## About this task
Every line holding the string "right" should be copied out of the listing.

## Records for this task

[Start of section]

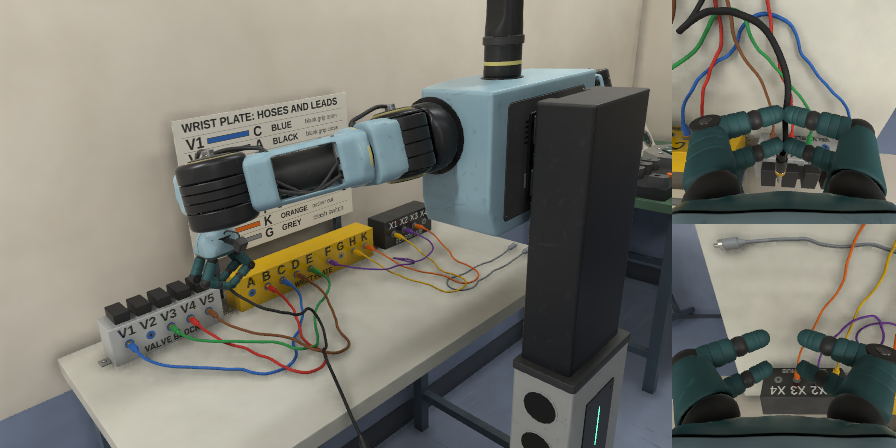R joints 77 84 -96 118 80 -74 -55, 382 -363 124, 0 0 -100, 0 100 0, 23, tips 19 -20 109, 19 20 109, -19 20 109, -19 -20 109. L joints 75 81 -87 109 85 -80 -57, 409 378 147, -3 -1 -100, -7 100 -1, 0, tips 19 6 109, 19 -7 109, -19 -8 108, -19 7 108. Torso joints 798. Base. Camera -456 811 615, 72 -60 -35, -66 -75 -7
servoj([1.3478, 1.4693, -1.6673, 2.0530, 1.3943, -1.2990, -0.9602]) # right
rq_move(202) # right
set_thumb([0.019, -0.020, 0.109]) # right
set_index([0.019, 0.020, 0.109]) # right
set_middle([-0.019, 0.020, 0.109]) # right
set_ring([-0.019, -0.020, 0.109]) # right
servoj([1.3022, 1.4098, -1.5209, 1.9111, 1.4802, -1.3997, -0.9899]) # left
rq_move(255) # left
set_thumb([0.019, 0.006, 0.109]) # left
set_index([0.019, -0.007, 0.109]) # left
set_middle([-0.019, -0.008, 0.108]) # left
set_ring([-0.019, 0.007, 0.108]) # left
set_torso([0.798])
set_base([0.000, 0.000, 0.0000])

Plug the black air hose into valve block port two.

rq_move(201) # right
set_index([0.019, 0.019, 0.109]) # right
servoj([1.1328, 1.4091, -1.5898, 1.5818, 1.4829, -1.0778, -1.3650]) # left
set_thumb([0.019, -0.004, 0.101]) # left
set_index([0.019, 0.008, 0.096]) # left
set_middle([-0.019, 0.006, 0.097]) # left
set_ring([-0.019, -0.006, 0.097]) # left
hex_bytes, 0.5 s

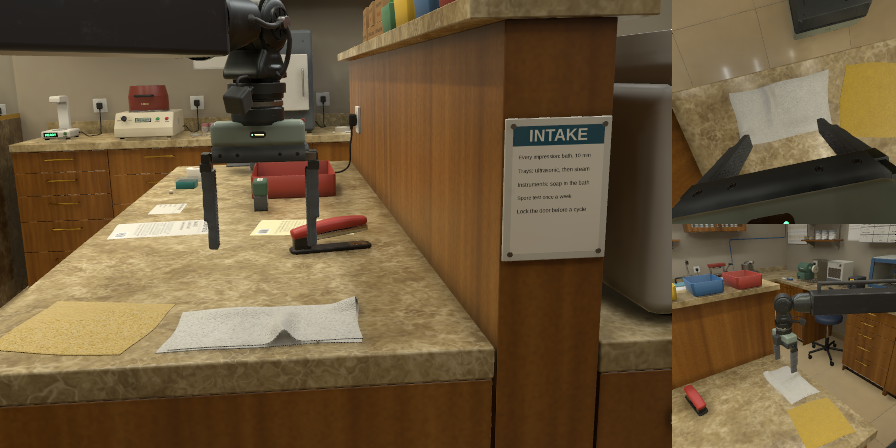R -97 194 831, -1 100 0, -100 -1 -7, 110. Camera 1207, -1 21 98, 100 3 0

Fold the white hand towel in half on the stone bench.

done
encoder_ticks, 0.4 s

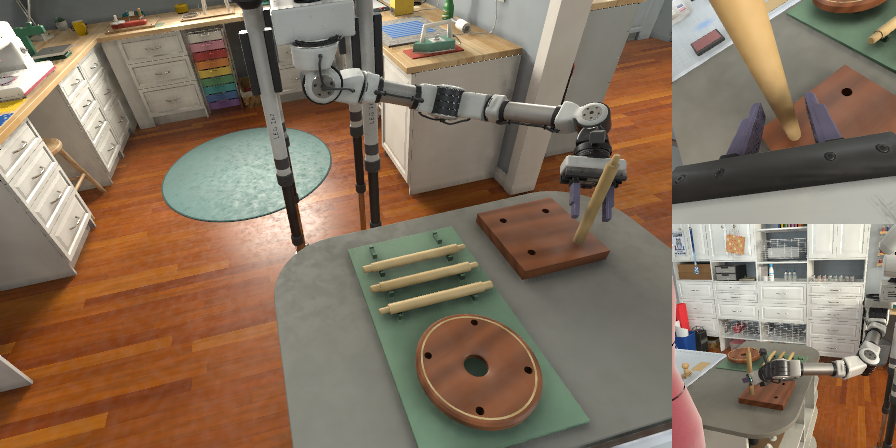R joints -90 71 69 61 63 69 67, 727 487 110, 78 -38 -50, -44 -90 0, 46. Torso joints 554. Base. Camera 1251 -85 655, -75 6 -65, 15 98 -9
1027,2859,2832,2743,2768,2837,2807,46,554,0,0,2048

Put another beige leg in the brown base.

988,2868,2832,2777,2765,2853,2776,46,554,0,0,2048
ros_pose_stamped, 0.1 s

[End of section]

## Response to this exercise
servoj([1.3478, 1.4693, -1.6673, 2.0530, 1.3943, -1.2990, -0.9602]) # right
rq_move(202) # right
set_thumb([0.019, -0.020, 0.109]) # right
set_index([0.019, 0.020, 0.109]) # right
set_middle([-0.019, 0.020, 0.109]) # right
set_ring([-0.019, -0.020, 0.109]) # right
rq_move(201) # right
set_index([0.019, 0.019, 0.109]) # right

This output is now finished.